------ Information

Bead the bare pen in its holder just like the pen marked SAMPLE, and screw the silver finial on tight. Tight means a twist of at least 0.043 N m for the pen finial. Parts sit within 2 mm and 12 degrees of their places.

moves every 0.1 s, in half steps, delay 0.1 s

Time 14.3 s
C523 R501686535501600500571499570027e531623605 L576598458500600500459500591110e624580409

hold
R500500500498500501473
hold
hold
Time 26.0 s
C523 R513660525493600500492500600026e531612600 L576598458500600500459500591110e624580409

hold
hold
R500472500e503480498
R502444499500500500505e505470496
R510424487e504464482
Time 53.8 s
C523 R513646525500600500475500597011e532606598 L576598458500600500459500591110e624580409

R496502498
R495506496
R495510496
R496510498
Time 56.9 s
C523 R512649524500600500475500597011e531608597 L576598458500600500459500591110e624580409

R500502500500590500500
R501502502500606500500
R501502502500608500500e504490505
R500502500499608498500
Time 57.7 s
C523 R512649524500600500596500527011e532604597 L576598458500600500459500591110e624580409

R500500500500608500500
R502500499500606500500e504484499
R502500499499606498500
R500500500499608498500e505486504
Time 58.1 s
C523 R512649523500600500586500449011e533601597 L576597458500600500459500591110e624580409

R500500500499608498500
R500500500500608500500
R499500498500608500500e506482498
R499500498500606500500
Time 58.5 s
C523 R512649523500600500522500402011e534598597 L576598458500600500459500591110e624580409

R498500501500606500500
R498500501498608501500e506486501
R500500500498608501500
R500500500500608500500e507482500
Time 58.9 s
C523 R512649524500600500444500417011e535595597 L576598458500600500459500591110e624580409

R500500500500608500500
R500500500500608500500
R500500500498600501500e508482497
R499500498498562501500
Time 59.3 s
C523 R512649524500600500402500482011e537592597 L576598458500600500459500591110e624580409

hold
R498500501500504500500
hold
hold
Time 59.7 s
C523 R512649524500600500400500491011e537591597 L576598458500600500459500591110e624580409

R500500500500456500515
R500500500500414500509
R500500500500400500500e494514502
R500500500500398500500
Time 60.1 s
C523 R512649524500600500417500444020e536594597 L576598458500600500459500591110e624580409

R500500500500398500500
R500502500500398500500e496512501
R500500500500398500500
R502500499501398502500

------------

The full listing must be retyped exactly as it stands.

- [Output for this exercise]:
Bead the bare pen in its holder just like the pen marked SAMPLE, and screw the silver finial on tight. Tight means a twist of at least 0.043 N m for the pen finial. Parts sit within 2 mm and 12 degrees of their places.

moves every 0.1 s, in half steps, delay 0.1 s

Time 14.3 s
C523 R501686535501600500571499570027e531623605 L576598458500600500459500591110e624580409

hold
R500500500498500501473
hold
hold
Time 26.0 s
C523 R513660525493600500492500600026e531612600 L576598458500600500459500591110e624580409

hold
hold
R500472500e503480498
R502444499500500500505e505470496
R510424487e504464482
Time 53.8 s
C523 R513646525500600500475500597011e532606598 L576598458500600500459500591110e624580409

R496502498
R495506496
R495510496
R496510498
Time 56.9 s
C523 R512649524500600500475500597011e531608597 L576598458500600500459500591110e624580409

R500502500500590500500
R501502502500606500500
R501502502500608500500e504490505
R500502500499608498500
Time 57.7 s
C523 R512649524500600500596500527011e532604597 L576598458500600500459500591110e624580409

R500500500500608500500
R502500499500606500500e504484499
R502500499499606498500
R500500500499608498500e505486504
Time 58.1 s
C523 R512649523500600500586500449011e533601597 L576597458500600500459500591110e624580409

R500500500499608498500
R500500500500608500500
R499500498500608500500e506482498
R499500498500606500500
Time 58.5 s
C523 R512649523500600500522500402011e534598597 L576598458500600500459500591110e624580409

R498500501500606500500
R498500501498608501500e506486501
R500500500498608501500
R500500500500608500500e507482500
Time 58.9 s
C523 R512649524500600500444500417011e535595597 L576598458500600500459500591110e624580409

R500500500500608500500
R500500500500608500500
R500500500498600501500e508482497
R499500498498562501500
Time 59.3 s
C523 R512649524500600500402500482011e537592597 L576598458500600500459500591110e624580409

hold
R498500501500504500500
hold
hold
Time 59.7 s
C523 R512649524500600500400500491011e537591597 L576598458500600500459500591110e624580409

R500500500500456500515
R500500500500414500509
R500500500500400500500e494514502
R500500500500398500500
Time 60.1 s
C523 R512649524500600500417500444020e536594597 L576598458500600500459500591110e624580409

R500500500500398500500
R500502500500398500500e496512501
R500500500500398500500
R502500499501398502500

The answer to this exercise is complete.